監修:鎌倉女子大学教授
大澤 繁男先生
大澤 繁男先生
たんぱく尿、血尿は腎臓の赤信号
健康診断での腎機能の検査は、尿検査で、たんぱく尿と血尿をみます。健康な人ではたんぱく質は濾過されたり再吸収されたりして尿中に出ることはありません。なお、健康な人でも、発熱時や激しい運動をしたときなどに尿にたんぱくが出ることがありますが、この場合は心配ありません。血尿は、尿中に赤血球がもれ出したことをいいます。たんぱく尿や血尿があったときには、精密検査をして原因を見つけることが大切です。
腎機能値の見方
腎機能検査では、血液中の尿素窒素(BUN)、およびクレアチニンを検査します。尿素、クレアチニンはたんぱく質の分解物で、本来は尿中に排泄されるものです。
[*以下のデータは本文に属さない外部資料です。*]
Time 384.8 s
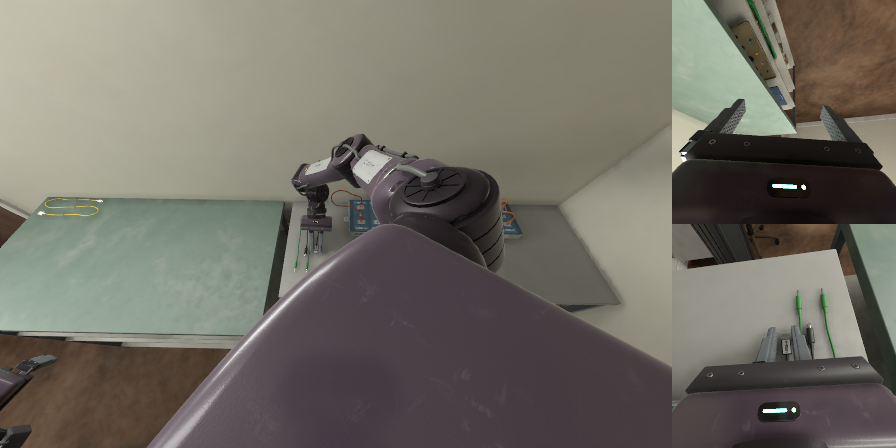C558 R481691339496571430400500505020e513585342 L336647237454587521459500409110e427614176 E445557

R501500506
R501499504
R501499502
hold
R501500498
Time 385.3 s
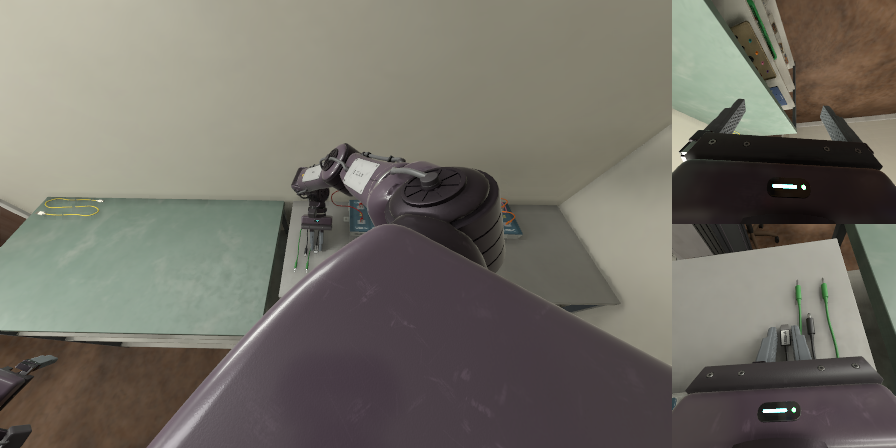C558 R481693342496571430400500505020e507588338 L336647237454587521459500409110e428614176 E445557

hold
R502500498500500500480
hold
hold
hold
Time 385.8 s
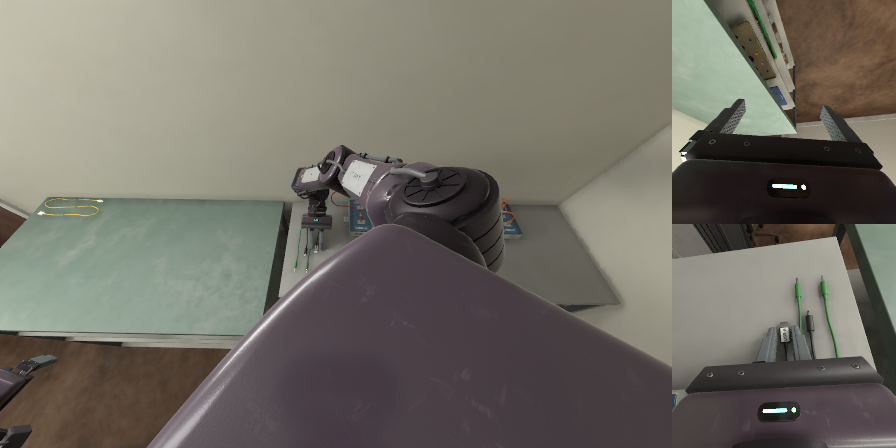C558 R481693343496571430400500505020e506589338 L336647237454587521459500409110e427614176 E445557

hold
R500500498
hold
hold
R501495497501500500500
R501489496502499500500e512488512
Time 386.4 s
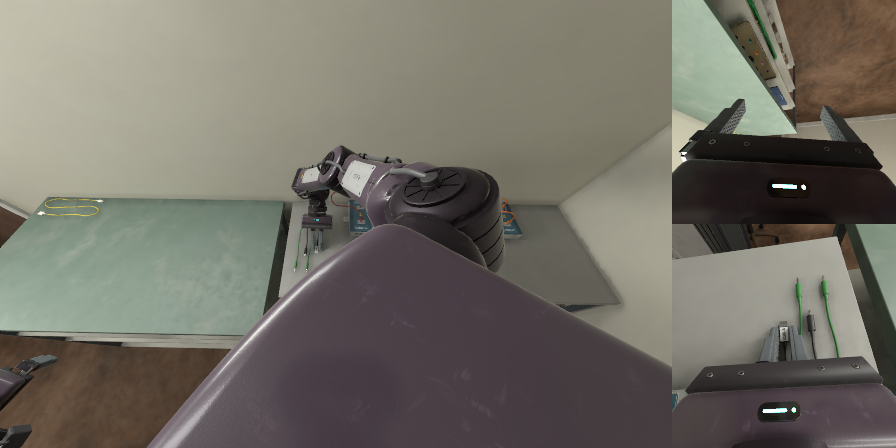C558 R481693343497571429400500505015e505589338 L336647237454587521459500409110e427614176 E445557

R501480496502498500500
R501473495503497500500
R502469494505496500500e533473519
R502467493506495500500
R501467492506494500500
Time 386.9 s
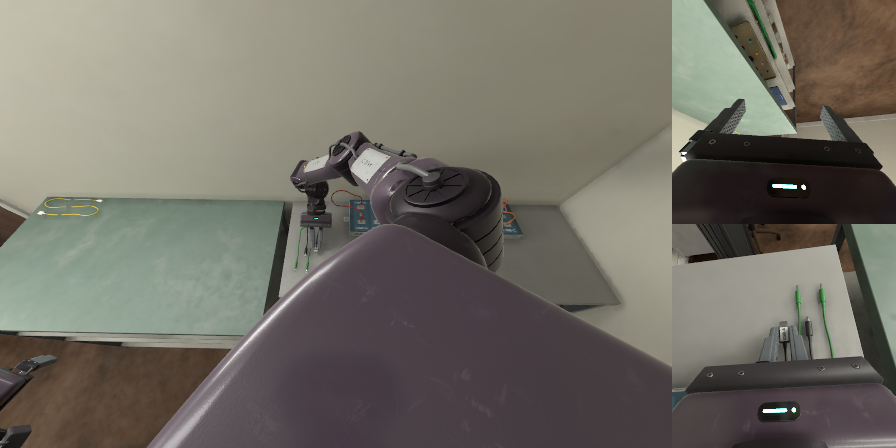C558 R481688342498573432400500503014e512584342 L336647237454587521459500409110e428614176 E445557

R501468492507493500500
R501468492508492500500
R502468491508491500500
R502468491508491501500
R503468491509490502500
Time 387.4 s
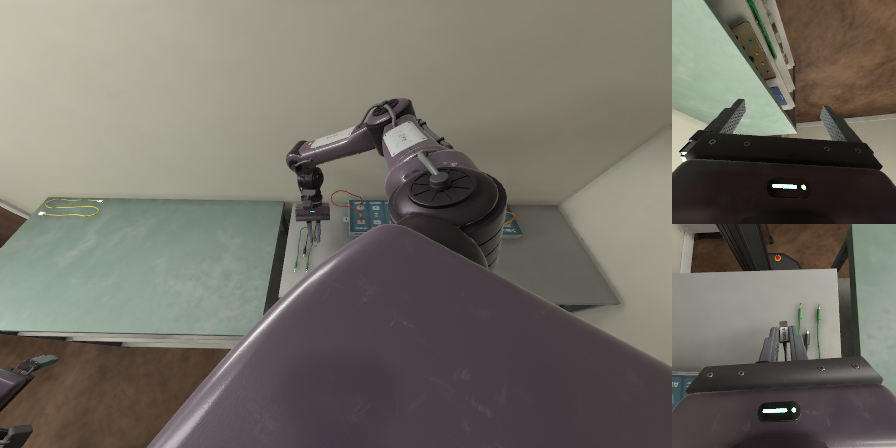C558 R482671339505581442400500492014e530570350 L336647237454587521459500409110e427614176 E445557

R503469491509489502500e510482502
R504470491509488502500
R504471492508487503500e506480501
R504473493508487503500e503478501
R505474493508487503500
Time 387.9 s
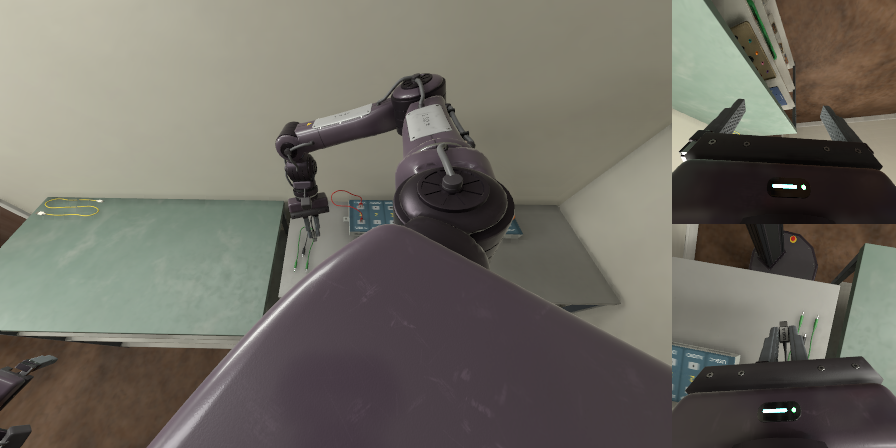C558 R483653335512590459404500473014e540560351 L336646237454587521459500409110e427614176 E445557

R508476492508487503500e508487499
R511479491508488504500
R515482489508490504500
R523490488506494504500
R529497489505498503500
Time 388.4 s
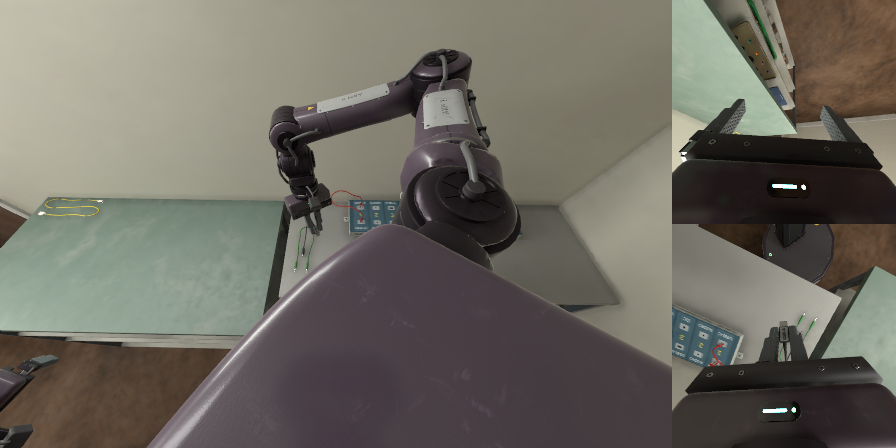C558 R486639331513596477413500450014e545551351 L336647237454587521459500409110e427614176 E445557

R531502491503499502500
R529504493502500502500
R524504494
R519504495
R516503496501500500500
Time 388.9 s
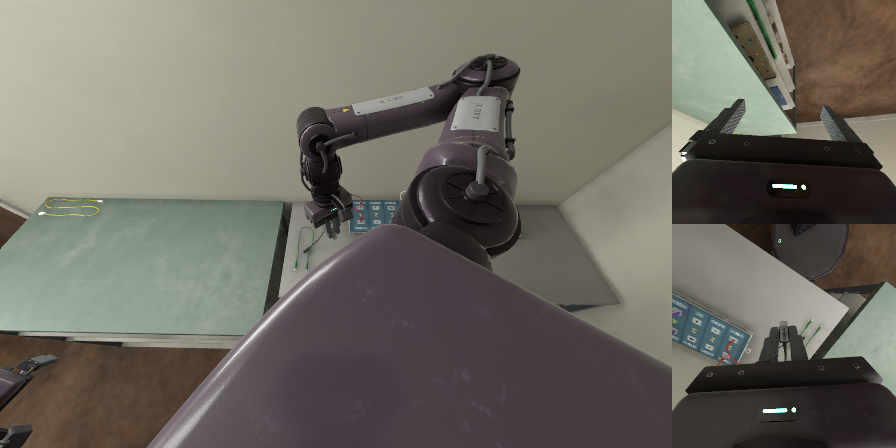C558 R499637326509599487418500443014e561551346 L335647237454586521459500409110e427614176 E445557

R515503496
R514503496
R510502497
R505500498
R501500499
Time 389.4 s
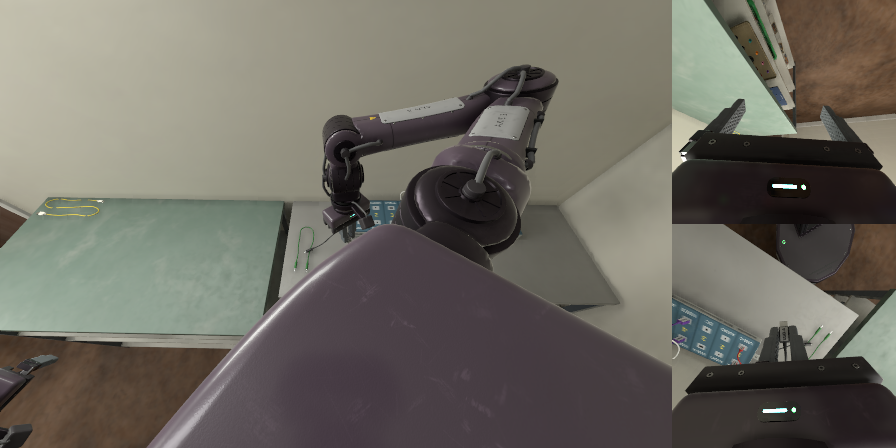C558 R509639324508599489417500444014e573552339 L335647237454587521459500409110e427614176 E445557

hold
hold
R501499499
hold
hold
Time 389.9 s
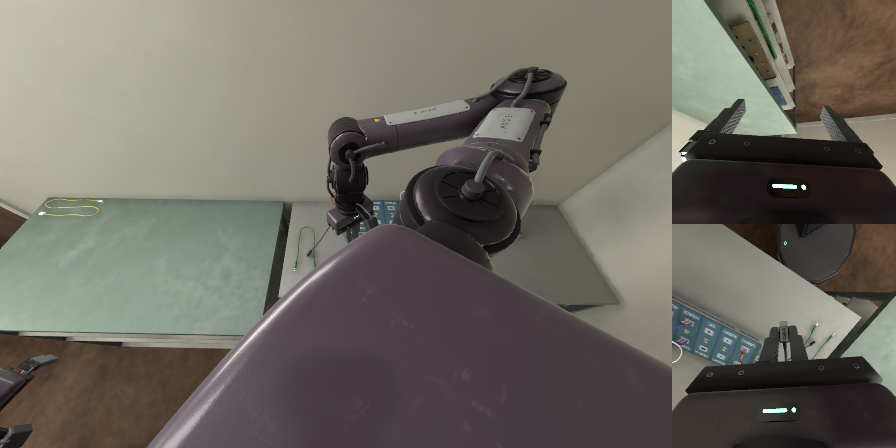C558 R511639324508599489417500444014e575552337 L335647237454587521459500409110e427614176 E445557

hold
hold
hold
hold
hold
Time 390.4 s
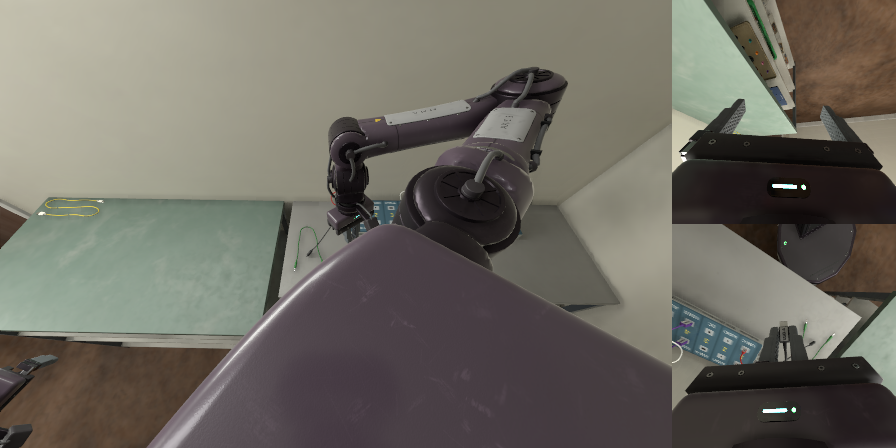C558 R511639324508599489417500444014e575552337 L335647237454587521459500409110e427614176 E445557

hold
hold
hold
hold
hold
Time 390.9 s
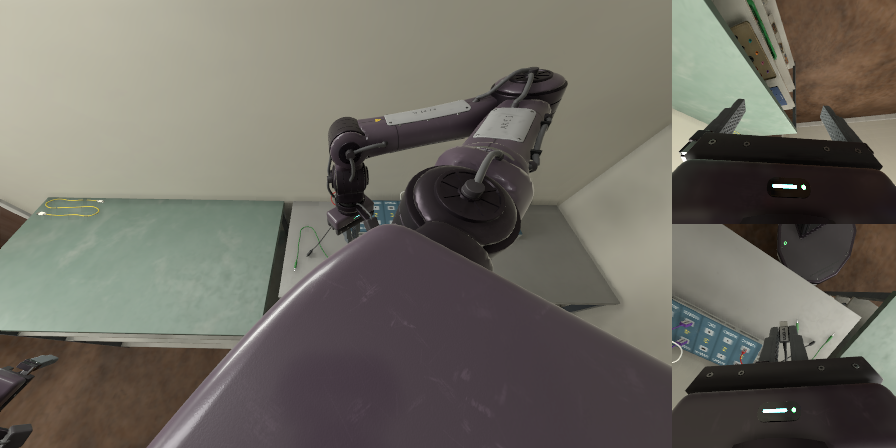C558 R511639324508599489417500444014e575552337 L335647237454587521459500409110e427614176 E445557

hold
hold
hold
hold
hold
腎機能が低下すると、排泄が不十分となるため血液中に増加します。より正確に腎機能を知るためには、クレアチニンクリアランスを求めます。これは糸球体濾過値の測定法のひとつで、1分間に何ミリリットルの血液を濾過したかがわかります。
【腎機能検査の基準値】
■尿検査 | |
蛋白尿 | 尿蛋白足性(-) |
血尿 | 尿潜血反応(-) |
■血液検査 | |
尿素窒素(BUN) | 5.0〜20.0mg/dl |
クレアチニン(Cr) | 0.6〜1.2mg/dl |
クレアチニンクリアランス(CCr) | 80〜130ml/分 |
早期発見・治療が大切
腎臓病で透析を受けている患者は増加傾向にあり、いまや20万人に達しようとしています。腎臓病を根本的に治す治療法は残念ながらありませんので、早期発見・早期治療が大切です。健康診断で気になる結果が出たら、早めに専門医に相談することをおすすめします。